From Bel-Air to Tolkien, Streamers Lean on Remakes

Fans of 1990s sitcoms are well catered for.

From Bel-Air to Tolkien, Streamers Lean on Remakes

Photo Credit: Peacock

Jabari Banks in Bel-Air

Highlights
  • Fresh Prince of Bel Air Remake to debut next month
  • Remakes are a trick that US film industry has increasingly relied upon
  • More new-old shows are on the way

If you are getting a feeling of deja-vu from your TV screen, there is good reason.

In the desperate competition for eyeballs, streaming giants are taking a page out of Hollywood's playbook and rifling through the cupboards for recognisable brands to recycle for a new generation.

Fans of 1990s sitcoms are well catered for.

TV phenomenon The Fresh Prince of Bel-Air — that gifted the world Will Smith and a theme song to which an entire generation knows the words — is back as Bel-Air in February.

Showing on US streaming service Peacock, it has a far grittier tone than the goofy original, and the internet is beside itself over images of a surprisingly slick Carlton and unacceptably slender Uncle Phil.

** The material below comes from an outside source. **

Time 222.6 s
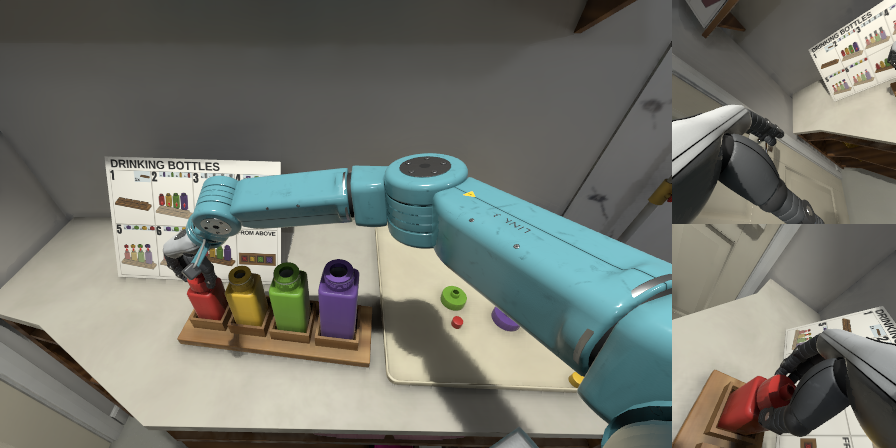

Another streaming service, Paramount+, is hoping to get a boost by bringing back Frasier. The sitcom looks set to pick up where it left off 17 years ago, with Kelsey Grammar reprising his role as the lovably snobbish psychotherapist.

That adds to a recent deluge of reboots, from Sex and the City ("And Just Like That...") to How I Met Your Mother (now about meeting a father) to Saved by the Bell.

More new-old shows are on the way, included reheated versions of True Blood and Pretty Little Liars.

Not to mention the feast being laid on for fantasy fans this year, with gigantically expensive franchise extensions of Game of Thrones (House of the Dragon from HBO) and Lord of the Rings (Amazon's $250-million The Rings of Power.

'Not infinite'

It is a trick that the US film industry has increasingly relied upon, ignoring original screenplays in favour of familiar superheroes and childhood favourites.

TV revivals have also been around forever, of course, but with the number of streaming channels multiplying rapidly, the value of familiar franchises to attract new customers has grown feverish.

"We are witnessing a battle for content between the platforms," said media expert Jean Chalaby, of London's City University.

"The audience is not infinite and doesn't have the means to maintain three or four subscriptions at the same time."

Exploiting people's nostalgia for their youth is a powerful way to grab attention, said former BBC TV executive Andrew Connor, now teaching at Edinburgh University.

The How I Met Your Mother crowd are ideal, he said, since they were mostly teenagers when it first aired and are now prime subscriber age.

'Zero risk'

With competition rising between the big-hitters — Netflix, Apple, Disney+, Amazon, HBOMax, and a host of new pretenders — anything short of constant, massive growth is a problem.

Netflix might have 220 million subscribers but when its latest figures anticipated only 2.5 million new customers for the first three months of 2022 (down from 4.0 million this time last year), its share price went into a tailspin, losing 20 percent in a day.

Franchise names are the safest way to stay ahead of the pack, said Chalaby.

"Launching an original series costs a lot of money and has no guarantee of success. With a franchise, the risk is practically zero."

Still, unheard-of shows can still be huge — as Netflix found with South Korea's Squid Game and Colombian telenovela The Queen of Flow.

"The pandemic showed there is a place for unusual shows," said Connor. "There will always be a place for innovation."